58歳といえば、日野原先生がちょうど今のわたしくらいの年齢のときのことです。

飛行機のハイジャック事件というのは現代の日本では考えにくいできごとですが、「テロリストによる人質立てこもり事件」と表現するとまだイメージしやすいかもしれません。要するに人質たちは3晩4日の間、生きた心地がしなかったということです。しかも飛行機が着陸した場所は北朝鮮、個人の努力の及ばない国同士のやり取りに自分の生命がゆだねられてしまっているわけですから、すべてを天命に任せるしかない究極の状況だったわけです。日野原先生はそこから生きて帰ってこられました。一度死んで生まれ変わり、残された人生は神様から与えられたものだと決意されたことは容易に想像できることですし、実際に先生は残りの人生をそのように歩まれました。

そうなのです。人は人生の中で生きたまま死ぬことができるのです。たくさんの偉人が同じような体験を記録に残されていますが、誰にでも可能なことではあります。もちろん生半可な覚悟でできることではありません。しかし死ぬような苦しみを通してそこで死んでしまわずに新しい人生を出発する、この覚悟はわたしたちにとってとても重要な考え方だと思います。

大学受験に失敗した、希望と違う部署に配置転換された、思いもしない災害にあったなど順風満帆な人生が思いもしない事件によって暗転することがあります。親しい人に裏切られることもあるでしょう。しかし、その後思いもしない運命が拓けて今の自分になったという話をよく聞きます。このように自分以外の要素によって大変な苦痛を受け、死ぬような思いをすることがある反面、自分から進んで死ぬような思いを選択することもできます。自分から進んで痛みを引き受け脱皮しようという試みです。歴史的には多くの修道者がそのような道を歩まれました。蛇が脱皮する時に、それこそ痛みを伴うような狭い場所を通ることで古い皮を脱いでいきますが、断食や滝行などを行い自分の肉体と戦うことで、自分の精神を脱皮させようとしてきたわけです。こういう行為も生きながら死のうとする行為だとみなせます。

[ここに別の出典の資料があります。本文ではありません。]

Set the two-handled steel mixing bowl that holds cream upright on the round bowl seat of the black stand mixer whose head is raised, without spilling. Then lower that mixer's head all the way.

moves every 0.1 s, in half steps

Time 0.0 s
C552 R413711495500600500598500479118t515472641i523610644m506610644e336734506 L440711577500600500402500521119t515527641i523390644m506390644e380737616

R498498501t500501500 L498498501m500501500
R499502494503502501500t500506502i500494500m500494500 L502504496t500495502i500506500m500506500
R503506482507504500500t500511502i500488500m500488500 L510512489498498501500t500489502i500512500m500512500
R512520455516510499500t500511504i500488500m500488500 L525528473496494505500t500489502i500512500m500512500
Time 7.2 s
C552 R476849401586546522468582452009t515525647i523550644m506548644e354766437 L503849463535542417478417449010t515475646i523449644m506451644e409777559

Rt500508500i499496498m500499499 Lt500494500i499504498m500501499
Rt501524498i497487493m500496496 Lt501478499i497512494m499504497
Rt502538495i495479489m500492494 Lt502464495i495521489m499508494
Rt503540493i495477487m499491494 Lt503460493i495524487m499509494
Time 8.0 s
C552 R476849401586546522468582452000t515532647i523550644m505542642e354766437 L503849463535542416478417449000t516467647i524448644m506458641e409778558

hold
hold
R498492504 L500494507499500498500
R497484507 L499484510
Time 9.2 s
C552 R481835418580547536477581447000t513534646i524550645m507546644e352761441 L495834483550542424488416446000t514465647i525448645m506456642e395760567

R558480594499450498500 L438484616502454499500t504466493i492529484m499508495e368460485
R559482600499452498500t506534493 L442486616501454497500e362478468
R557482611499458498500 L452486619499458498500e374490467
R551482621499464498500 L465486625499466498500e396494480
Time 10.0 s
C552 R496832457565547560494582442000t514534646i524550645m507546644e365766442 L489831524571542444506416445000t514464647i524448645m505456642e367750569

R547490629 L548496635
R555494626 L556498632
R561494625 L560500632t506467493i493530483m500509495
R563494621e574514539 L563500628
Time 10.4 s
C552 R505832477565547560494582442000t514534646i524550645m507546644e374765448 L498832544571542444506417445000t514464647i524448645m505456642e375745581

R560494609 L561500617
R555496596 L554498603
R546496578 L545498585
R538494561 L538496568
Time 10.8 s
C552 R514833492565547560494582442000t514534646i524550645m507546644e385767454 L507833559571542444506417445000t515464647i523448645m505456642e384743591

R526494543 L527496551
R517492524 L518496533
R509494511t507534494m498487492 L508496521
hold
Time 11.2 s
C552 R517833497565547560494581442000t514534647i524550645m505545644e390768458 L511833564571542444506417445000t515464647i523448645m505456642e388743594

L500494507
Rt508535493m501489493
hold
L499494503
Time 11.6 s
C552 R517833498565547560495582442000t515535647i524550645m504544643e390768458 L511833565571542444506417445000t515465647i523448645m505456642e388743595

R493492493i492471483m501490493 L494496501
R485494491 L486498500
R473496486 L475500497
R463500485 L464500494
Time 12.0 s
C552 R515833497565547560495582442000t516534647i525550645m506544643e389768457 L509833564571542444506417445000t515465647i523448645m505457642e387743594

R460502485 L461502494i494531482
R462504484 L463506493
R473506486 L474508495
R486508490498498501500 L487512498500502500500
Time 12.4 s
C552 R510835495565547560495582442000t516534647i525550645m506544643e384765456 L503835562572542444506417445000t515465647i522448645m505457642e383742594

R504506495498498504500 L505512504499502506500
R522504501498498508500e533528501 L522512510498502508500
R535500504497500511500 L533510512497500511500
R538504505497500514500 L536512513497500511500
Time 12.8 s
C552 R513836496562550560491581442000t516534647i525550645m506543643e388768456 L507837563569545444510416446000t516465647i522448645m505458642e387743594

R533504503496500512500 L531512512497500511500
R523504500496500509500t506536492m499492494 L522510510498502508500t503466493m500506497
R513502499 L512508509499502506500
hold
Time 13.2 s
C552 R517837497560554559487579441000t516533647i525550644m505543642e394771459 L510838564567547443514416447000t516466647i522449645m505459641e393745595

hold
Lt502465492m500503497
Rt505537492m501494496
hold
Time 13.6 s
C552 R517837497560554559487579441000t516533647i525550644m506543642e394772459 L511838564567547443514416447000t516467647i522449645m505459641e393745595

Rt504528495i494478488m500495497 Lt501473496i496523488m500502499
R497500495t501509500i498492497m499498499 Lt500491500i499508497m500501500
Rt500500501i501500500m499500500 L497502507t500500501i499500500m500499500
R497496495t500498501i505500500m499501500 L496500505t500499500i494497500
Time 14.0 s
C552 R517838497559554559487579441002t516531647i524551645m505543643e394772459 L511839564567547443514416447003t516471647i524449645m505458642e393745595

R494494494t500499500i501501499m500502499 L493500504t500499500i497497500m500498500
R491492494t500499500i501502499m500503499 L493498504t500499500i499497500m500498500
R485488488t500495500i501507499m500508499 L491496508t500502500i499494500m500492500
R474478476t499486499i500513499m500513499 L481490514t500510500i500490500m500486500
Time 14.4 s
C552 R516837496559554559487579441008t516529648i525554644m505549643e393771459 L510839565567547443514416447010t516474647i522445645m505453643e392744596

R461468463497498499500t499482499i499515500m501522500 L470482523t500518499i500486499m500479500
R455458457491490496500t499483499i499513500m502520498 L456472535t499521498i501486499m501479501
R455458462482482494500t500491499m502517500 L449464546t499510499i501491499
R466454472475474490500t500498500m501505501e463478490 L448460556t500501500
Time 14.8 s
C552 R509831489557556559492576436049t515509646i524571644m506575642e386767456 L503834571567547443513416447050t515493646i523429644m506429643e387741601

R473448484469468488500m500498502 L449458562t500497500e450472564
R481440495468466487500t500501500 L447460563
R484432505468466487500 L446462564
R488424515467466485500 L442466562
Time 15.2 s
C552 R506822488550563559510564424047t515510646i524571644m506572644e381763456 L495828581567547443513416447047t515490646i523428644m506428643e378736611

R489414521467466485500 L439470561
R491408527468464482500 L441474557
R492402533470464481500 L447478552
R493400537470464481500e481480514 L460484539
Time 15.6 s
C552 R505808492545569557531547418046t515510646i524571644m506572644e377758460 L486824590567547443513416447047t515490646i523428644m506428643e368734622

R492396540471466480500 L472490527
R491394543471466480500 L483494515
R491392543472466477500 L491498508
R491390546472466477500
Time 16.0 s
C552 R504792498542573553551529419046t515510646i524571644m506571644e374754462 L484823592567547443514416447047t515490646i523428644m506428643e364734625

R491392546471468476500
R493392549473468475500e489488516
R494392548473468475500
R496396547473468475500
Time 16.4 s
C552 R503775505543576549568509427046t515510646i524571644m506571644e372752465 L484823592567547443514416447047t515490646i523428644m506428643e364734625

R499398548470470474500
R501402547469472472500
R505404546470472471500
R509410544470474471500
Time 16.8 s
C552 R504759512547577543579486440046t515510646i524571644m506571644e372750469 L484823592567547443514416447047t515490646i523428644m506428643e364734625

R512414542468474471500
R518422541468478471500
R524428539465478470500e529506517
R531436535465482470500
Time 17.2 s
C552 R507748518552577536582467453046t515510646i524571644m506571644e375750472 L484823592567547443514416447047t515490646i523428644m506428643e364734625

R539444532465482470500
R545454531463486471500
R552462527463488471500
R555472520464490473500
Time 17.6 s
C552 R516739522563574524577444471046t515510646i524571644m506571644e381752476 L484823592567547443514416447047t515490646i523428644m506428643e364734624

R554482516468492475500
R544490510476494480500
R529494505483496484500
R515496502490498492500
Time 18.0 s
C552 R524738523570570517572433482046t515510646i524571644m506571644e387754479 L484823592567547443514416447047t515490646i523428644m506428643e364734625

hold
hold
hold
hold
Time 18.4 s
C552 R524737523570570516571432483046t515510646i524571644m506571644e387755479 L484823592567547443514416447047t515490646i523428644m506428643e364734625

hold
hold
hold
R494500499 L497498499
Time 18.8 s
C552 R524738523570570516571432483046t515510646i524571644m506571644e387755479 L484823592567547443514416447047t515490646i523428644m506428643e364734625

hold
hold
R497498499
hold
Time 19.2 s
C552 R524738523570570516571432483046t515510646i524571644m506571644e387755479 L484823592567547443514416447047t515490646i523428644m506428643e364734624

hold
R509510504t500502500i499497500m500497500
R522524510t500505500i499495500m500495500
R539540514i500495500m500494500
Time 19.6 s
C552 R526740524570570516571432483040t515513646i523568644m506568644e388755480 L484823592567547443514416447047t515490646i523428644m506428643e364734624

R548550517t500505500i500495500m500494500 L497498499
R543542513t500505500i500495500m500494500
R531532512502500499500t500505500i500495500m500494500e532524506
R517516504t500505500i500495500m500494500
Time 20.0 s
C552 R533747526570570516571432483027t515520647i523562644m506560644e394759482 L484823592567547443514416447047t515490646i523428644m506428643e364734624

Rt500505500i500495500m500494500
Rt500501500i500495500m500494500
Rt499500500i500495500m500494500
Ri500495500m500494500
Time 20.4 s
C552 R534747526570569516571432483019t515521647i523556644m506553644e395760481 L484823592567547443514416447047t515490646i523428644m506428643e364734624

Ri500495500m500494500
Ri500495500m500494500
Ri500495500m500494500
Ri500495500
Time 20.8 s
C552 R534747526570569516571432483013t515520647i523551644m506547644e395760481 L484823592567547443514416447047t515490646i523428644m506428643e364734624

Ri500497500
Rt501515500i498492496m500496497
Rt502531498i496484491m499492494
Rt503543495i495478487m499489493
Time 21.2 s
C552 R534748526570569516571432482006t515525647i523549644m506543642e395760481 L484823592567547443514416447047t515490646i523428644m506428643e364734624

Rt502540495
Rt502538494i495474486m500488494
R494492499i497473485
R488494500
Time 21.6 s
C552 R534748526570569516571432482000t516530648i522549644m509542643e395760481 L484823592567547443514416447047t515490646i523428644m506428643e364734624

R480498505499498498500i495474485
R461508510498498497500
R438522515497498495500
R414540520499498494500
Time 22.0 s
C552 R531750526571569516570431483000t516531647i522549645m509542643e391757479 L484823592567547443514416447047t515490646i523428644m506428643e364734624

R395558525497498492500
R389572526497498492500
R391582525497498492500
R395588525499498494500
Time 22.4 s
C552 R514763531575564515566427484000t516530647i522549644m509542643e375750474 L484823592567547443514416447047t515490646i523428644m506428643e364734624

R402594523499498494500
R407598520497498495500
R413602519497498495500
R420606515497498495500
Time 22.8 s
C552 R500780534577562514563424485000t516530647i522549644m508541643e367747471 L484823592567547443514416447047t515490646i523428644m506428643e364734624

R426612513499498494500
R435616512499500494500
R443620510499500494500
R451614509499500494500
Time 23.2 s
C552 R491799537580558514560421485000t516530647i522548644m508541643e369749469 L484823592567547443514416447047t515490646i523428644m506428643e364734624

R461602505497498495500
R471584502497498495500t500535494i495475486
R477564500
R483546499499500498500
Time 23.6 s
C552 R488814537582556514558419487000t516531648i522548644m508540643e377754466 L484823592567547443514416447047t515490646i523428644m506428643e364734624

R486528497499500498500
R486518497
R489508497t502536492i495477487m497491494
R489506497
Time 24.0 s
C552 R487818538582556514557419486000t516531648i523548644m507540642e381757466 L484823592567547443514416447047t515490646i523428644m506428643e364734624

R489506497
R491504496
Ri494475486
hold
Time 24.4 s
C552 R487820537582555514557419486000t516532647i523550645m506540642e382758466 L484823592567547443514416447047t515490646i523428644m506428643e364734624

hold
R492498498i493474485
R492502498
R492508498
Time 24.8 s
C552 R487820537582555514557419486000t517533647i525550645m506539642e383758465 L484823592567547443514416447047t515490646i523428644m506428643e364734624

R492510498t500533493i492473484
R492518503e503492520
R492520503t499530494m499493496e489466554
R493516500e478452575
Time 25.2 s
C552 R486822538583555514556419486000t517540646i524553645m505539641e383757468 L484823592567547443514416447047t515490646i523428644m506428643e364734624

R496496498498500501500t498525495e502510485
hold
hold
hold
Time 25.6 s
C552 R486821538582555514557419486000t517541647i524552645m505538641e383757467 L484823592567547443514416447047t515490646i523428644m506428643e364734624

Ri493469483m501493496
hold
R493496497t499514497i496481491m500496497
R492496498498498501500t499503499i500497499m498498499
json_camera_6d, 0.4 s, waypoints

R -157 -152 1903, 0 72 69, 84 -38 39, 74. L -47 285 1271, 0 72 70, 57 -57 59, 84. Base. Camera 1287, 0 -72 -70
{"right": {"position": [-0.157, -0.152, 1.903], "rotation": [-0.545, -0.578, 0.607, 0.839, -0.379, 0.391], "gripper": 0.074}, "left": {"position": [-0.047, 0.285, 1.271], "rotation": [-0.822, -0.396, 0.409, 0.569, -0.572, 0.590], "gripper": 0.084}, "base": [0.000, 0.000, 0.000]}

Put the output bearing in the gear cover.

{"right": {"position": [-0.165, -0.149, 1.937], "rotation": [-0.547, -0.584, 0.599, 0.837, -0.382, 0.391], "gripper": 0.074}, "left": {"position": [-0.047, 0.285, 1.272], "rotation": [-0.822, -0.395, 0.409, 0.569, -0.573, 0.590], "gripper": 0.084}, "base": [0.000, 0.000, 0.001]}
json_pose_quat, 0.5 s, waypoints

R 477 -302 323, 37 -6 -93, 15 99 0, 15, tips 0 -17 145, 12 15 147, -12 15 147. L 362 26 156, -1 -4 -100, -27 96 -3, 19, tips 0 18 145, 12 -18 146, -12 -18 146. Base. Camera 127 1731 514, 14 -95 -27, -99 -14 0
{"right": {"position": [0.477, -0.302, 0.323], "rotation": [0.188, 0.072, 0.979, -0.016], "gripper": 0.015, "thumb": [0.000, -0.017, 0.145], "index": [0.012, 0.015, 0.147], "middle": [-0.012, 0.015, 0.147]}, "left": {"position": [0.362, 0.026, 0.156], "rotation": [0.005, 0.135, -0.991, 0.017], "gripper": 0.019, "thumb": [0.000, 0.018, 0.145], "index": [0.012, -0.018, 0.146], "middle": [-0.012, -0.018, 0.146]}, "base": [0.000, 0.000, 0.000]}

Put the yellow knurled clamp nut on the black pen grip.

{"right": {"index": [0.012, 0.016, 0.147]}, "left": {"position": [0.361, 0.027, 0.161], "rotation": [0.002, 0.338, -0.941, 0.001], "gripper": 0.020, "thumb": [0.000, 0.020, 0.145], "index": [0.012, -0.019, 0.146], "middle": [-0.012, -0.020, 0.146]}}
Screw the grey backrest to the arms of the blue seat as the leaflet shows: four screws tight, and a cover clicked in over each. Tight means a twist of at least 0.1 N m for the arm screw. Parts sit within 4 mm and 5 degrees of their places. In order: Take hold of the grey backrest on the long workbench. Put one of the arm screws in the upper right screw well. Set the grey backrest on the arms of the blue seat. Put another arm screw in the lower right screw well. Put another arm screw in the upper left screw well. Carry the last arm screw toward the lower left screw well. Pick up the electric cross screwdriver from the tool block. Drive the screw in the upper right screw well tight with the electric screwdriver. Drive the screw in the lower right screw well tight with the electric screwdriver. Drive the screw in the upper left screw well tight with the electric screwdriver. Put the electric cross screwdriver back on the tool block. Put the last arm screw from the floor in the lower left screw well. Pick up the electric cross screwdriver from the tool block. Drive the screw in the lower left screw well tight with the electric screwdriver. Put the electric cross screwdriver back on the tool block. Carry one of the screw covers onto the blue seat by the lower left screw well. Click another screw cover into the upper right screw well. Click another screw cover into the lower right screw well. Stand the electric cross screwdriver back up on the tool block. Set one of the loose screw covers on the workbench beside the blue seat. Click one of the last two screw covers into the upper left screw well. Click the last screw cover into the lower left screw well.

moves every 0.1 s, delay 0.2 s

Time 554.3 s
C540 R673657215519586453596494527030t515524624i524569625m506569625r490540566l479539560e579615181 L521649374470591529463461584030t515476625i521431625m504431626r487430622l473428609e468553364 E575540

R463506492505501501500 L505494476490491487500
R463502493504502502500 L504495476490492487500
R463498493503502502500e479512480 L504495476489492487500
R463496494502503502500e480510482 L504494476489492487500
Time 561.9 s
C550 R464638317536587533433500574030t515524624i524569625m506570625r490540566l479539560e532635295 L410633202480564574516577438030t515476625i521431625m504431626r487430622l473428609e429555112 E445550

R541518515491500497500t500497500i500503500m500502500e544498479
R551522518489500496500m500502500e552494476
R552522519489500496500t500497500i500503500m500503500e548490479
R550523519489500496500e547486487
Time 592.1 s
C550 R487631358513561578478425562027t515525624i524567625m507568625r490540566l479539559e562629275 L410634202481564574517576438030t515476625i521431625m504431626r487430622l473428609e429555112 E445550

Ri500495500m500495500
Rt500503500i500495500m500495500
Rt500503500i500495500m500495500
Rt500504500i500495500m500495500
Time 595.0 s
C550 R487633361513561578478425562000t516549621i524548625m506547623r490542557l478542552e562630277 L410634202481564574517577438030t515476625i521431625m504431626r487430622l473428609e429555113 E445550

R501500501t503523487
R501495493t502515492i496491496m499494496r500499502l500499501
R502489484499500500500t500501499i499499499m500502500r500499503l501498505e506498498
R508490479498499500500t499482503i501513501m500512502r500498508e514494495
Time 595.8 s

そしてその死から生き返り復活しようとしているのです。

煩悩は人間の肉体の生存本能つまり、肉欲から生じるものです。これらの誘惑から自由になることができなければ精神の自由を得ることはできません。

聖書には以下のような文句があります。

肉に従って歩む者は、肉に属することを考え、霊に従って歩む者は、霊に属することを考えます。肉の思いは死であり、霊の思いは命と平和であります。

(ローマの使徒への手紙 8章5~6節)

つまり肉欲から自由になれていないうちは生きているようであっても死んだ状態にあるといえるのです。死ぬような苦労をしなければ、そのような状態から自由になり、再び生まれた命の状態になることはできないということなのでしょう。